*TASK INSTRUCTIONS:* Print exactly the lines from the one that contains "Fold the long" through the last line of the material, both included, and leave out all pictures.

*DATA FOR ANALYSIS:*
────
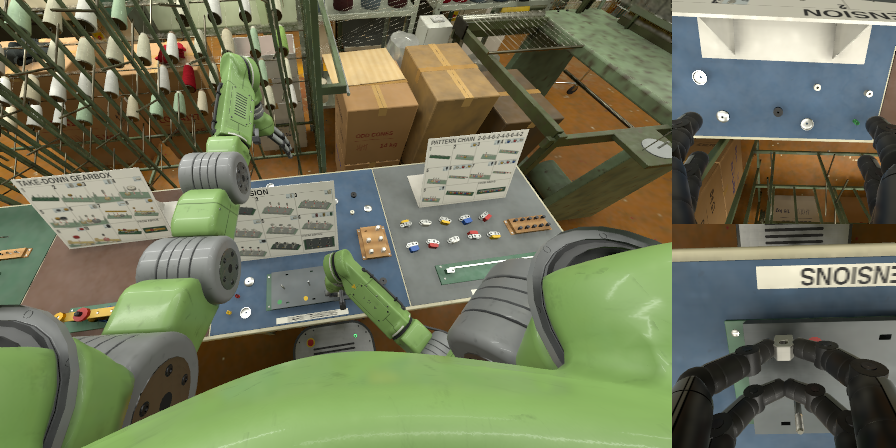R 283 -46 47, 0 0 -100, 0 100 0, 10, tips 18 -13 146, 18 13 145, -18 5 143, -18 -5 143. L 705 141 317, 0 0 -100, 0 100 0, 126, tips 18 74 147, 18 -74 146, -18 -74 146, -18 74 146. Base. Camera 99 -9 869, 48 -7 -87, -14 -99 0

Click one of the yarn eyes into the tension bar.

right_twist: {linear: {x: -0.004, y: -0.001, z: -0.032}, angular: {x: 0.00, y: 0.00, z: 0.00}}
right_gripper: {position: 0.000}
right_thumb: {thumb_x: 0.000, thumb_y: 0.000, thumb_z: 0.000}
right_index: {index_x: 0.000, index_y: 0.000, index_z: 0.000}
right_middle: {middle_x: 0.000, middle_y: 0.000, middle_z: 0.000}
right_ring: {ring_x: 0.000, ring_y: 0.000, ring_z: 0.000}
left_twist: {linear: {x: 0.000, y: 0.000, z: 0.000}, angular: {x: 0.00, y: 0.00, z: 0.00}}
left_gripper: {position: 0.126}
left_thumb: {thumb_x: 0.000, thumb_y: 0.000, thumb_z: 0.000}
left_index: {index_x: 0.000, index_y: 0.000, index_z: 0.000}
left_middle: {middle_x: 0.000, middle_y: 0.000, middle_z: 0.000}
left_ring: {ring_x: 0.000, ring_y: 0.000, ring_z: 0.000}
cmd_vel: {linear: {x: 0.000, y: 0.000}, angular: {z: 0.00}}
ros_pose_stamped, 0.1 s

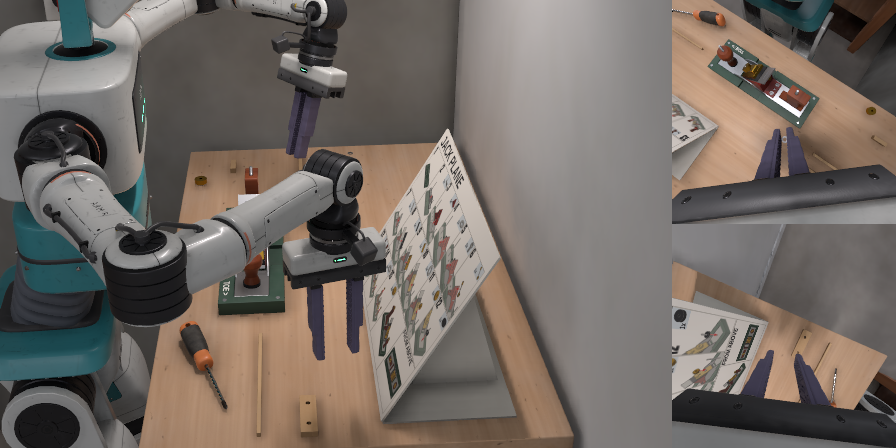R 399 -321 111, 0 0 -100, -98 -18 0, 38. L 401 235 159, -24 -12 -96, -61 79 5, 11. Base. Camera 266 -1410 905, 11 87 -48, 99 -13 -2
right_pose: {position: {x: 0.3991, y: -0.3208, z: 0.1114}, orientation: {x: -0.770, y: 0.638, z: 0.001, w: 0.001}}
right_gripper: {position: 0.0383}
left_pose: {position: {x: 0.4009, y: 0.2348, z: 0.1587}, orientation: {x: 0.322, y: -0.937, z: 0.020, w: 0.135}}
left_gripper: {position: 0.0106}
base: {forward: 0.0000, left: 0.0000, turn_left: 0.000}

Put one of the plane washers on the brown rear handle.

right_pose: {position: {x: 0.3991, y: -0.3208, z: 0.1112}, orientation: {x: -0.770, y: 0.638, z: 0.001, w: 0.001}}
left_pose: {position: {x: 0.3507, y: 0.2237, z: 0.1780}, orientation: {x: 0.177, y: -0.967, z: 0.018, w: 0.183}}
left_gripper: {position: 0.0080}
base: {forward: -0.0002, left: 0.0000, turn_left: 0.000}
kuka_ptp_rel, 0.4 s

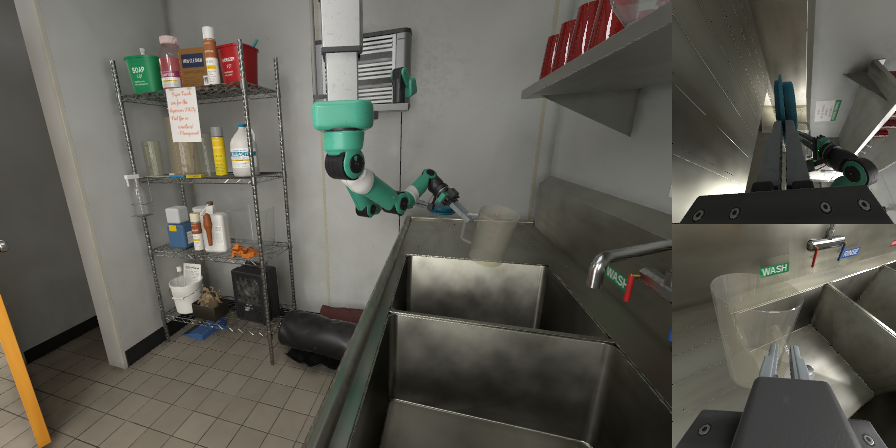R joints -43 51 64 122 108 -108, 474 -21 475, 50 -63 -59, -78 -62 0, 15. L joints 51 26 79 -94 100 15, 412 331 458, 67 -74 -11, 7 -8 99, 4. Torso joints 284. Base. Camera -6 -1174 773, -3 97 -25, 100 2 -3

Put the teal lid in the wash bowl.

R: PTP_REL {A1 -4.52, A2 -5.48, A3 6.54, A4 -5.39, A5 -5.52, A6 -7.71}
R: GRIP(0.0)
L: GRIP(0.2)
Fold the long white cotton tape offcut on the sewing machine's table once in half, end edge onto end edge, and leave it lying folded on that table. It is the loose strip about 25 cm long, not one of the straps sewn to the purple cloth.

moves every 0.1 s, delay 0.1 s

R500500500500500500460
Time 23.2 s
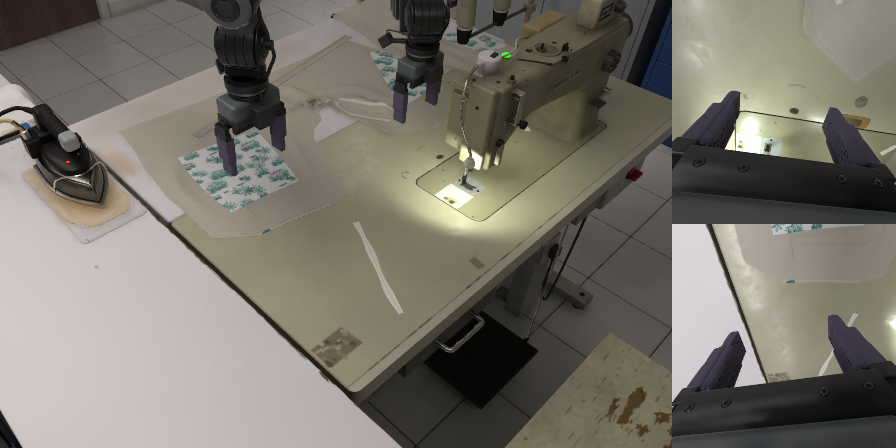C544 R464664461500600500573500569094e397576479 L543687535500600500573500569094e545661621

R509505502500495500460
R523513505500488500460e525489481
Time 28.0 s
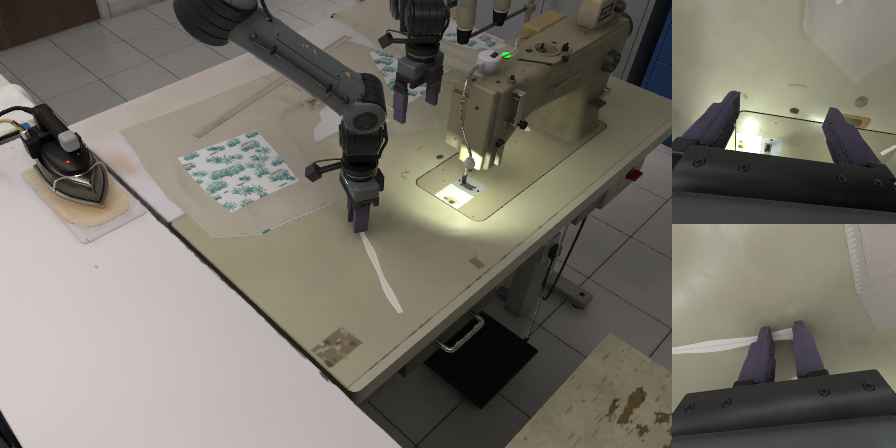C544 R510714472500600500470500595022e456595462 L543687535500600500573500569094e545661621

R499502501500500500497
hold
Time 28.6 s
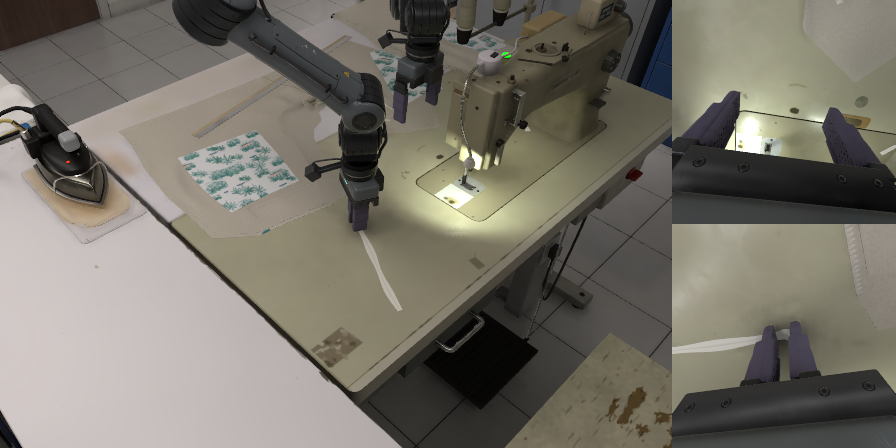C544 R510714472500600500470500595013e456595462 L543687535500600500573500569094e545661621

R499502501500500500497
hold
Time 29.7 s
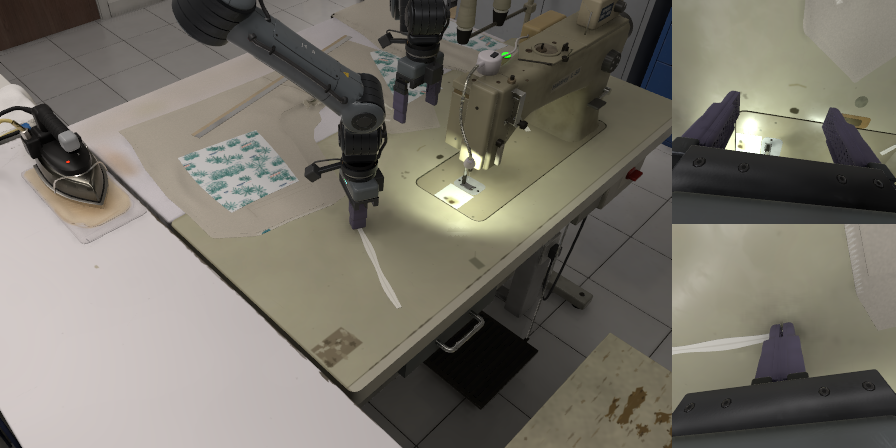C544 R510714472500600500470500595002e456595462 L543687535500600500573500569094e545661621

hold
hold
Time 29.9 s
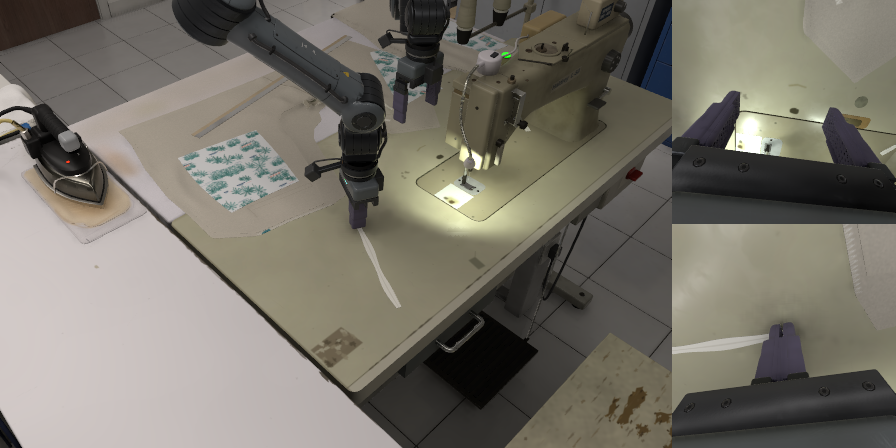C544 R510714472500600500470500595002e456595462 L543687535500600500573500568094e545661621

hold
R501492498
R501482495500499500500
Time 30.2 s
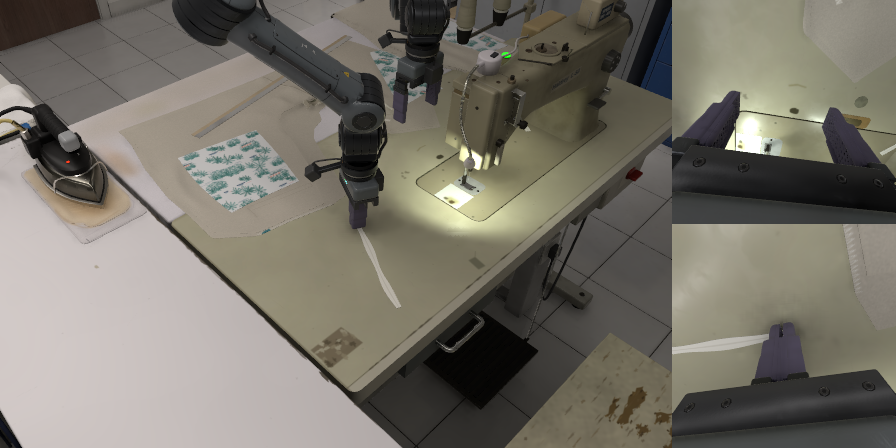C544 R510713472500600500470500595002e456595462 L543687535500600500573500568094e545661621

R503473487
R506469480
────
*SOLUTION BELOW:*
Fold the long white cotton tape offcut on the sewing machine's table once in half, end edge onto end edge, and leave it lying folded on that table. It is the loose strip about 25 cm long, not one of the straps sewn to the purple cloth.

moves every 0.1 s, delay 0.1 s

R500500500500500500460
Time 23.2 s
C544 R464664461500600500573500569094e397576479 L543687535500600500573500569094e545661621

R509505502500495500460
R523513505500488500460e525489481
Time 28.0 s
C544 R510714472500600500470500595022e456595462 L543687535500600500573500569094e545661621

R499502501500500500497
hold
Time 28.6 s
C544 R510714472500600500470500595013e456595462 L543687535500600500573500569094e545661621

R499502501500500500497
hold
Time 29.7 s
C544 R510714472500600500470500595002e456595462 L543687535500600500573500569094e545661621

hold
hold
Time 29.9 s
C544 R510714472500600500470500595002e456595462 L543687535500600500573500568094e545661621

hold
R501492498
R501482495500499500500
Time 30.2 s
C544 R510713472500600500470500595002e456595462 L543687535500600500573500568094e545661621

R503473487
R506469480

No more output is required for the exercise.